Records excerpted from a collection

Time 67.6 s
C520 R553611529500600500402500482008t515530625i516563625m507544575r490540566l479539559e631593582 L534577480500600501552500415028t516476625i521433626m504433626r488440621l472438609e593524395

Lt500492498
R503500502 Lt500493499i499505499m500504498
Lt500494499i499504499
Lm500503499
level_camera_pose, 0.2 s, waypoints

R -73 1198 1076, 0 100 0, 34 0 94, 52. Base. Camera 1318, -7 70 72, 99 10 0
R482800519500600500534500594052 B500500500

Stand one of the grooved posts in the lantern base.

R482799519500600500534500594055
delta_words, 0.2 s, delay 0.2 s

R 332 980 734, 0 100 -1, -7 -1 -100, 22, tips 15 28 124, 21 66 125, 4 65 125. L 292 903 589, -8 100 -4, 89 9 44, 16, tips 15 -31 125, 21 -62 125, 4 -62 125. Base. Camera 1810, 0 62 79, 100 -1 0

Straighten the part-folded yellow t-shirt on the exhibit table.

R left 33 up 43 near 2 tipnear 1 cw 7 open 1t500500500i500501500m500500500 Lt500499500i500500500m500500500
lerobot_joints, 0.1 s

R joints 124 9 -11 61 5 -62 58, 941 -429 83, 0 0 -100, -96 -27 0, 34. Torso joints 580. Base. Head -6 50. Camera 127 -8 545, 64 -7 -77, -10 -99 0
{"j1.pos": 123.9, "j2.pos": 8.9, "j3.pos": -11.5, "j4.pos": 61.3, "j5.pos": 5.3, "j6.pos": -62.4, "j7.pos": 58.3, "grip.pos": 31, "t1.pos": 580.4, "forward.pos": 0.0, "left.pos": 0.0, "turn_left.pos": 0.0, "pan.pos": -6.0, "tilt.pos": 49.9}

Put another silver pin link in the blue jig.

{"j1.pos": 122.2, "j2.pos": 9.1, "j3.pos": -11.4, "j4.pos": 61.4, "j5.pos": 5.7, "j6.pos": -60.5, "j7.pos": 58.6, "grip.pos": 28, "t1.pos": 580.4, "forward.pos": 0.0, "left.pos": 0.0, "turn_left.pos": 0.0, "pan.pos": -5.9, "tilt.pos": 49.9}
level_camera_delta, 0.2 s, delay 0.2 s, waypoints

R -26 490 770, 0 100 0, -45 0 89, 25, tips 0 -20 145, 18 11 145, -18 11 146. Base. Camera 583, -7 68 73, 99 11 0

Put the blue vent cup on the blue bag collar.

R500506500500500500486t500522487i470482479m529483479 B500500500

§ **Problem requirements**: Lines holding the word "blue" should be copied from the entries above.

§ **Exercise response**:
Put another silver pin link in the blue jig.
Put the blue vent cup on the blue bag collar.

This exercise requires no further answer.